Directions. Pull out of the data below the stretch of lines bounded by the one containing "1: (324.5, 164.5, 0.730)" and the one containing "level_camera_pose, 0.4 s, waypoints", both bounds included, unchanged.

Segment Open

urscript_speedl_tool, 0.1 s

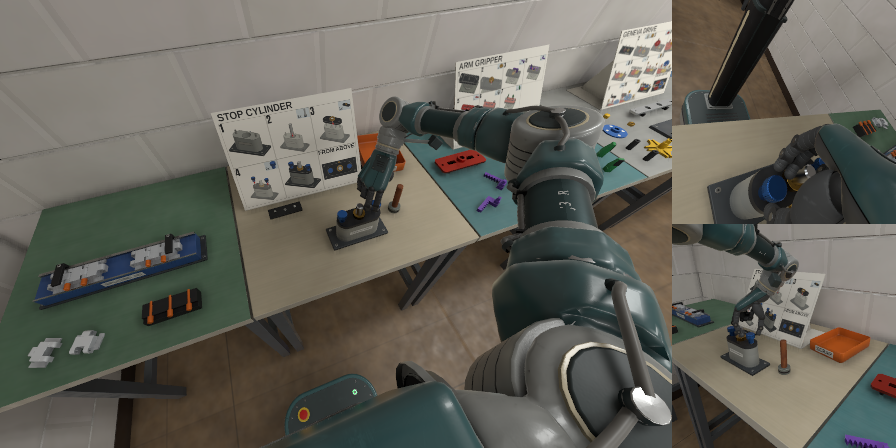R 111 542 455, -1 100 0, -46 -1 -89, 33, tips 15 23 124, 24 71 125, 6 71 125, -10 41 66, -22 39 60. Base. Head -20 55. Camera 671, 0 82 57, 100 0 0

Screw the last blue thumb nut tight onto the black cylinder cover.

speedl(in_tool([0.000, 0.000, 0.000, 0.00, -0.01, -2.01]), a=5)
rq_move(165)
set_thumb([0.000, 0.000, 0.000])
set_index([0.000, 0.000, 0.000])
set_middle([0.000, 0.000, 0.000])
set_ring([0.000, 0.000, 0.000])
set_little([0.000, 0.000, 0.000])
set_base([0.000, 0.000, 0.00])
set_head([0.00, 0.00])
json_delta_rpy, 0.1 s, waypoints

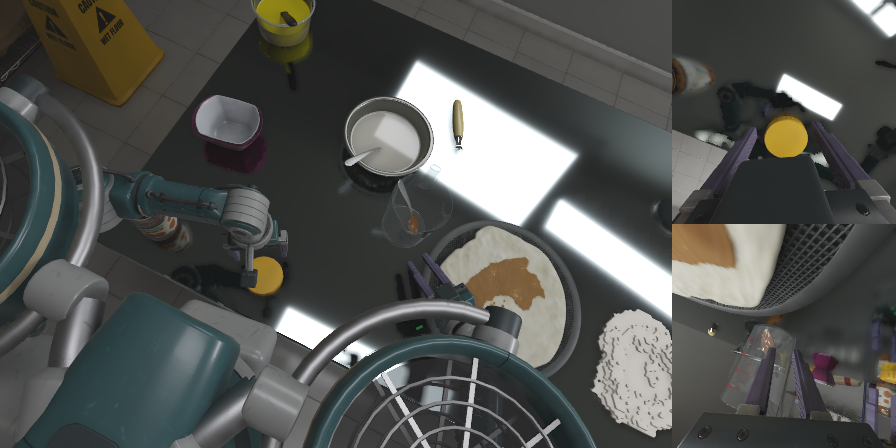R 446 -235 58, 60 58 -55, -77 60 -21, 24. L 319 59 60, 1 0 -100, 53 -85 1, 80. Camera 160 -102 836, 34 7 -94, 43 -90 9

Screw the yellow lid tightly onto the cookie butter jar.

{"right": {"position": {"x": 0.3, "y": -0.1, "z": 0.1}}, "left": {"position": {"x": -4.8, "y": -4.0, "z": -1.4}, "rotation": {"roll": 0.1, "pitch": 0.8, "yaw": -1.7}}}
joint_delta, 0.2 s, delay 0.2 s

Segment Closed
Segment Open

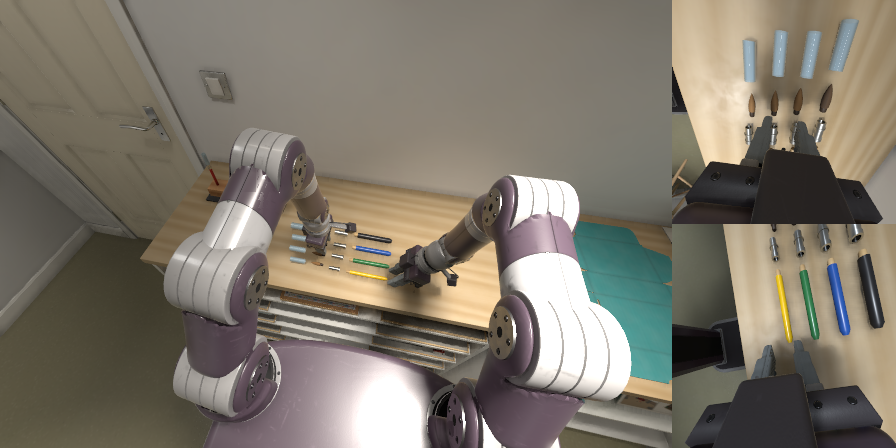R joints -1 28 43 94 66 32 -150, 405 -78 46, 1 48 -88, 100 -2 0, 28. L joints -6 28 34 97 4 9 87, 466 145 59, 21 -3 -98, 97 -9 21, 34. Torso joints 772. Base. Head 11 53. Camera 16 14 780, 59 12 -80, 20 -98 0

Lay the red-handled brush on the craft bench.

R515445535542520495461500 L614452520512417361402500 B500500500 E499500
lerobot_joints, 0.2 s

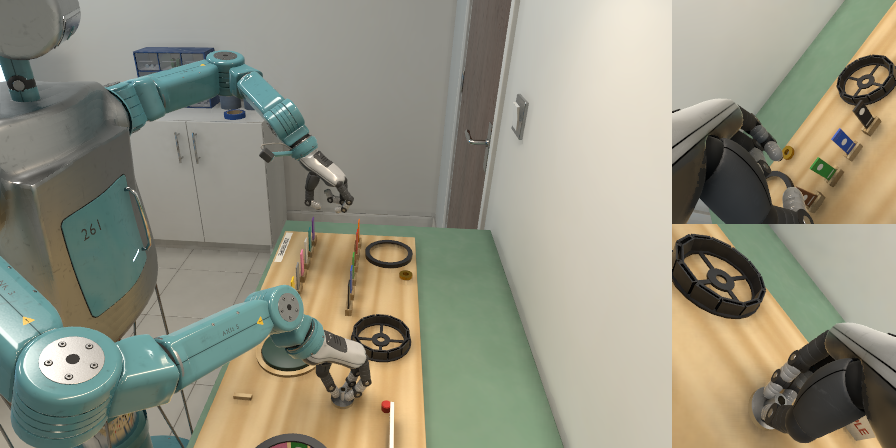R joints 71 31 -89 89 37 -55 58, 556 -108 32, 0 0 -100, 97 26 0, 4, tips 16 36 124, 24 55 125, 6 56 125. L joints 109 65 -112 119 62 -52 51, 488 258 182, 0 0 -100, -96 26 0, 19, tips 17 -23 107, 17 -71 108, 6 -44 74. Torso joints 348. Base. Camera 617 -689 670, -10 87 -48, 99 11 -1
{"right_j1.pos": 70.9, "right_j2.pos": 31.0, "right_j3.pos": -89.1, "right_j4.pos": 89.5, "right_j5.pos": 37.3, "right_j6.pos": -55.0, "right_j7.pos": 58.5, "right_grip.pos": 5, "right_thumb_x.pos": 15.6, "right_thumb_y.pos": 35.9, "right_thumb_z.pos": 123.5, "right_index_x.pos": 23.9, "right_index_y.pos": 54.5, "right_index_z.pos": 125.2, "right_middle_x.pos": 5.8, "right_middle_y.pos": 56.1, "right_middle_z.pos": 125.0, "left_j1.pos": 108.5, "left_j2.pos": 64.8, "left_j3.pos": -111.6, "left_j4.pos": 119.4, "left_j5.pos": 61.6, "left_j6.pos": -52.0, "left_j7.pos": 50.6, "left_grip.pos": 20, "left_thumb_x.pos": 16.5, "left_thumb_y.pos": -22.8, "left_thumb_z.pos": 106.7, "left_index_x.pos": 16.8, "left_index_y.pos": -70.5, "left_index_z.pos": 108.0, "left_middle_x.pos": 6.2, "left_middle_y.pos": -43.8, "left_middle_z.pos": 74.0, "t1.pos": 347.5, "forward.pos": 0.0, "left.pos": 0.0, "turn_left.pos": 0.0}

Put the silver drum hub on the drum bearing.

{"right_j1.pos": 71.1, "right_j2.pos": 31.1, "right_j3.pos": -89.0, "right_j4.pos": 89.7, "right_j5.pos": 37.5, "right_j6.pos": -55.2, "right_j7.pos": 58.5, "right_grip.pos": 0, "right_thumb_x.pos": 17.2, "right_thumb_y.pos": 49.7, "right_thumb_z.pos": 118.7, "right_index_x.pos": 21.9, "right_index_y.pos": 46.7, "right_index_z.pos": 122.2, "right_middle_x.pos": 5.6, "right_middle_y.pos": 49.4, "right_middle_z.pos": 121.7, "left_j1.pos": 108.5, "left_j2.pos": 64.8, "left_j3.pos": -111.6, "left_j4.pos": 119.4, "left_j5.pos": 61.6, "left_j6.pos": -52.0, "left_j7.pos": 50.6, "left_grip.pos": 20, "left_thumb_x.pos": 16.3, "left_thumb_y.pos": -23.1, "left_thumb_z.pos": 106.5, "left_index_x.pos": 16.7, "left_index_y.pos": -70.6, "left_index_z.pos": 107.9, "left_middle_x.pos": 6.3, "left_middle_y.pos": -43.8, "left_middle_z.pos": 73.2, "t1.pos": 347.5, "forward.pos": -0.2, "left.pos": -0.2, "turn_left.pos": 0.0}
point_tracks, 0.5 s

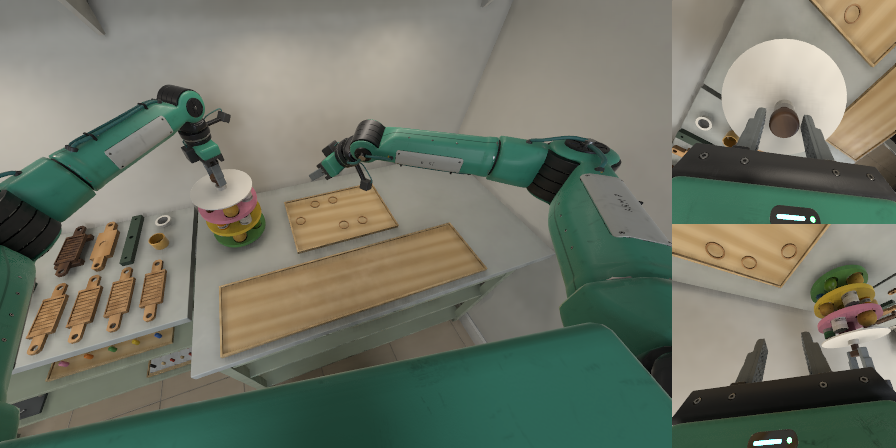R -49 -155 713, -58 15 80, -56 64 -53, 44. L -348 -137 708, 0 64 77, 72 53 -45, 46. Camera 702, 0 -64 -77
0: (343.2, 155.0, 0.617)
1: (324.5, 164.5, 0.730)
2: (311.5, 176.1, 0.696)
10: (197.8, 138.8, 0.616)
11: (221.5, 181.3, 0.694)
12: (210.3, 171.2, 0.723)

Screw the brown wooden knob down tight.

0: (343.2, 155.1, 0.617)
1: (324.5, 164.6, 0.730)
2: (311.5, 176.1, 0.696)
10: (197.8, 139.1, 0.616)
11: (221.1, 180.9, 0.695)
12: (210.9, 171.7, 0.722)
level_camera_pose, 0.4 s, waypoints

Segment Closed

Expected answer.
1: (324.5, 164.5, 0.730)
2: (311.5, 176.1, 0.696)
10: (197.8, 138.8, 0.616)
11: (221.5, 181.3, 0.694)
12: (210.3, 171.2, 0.723)

Screw the brown wooden knob down tight.

0: (343.2, 155.1, 0.617)
1: (324.5, 164.6, 0.730)
2: (311.5, 176.1, 0.696)
10: (197.8, 139.1, 0.616)
11: (221.1, 180.9, 0.695)
12: (210.9, 171.7, 0.722)
level_camera_pose, 0.4 s, waypoints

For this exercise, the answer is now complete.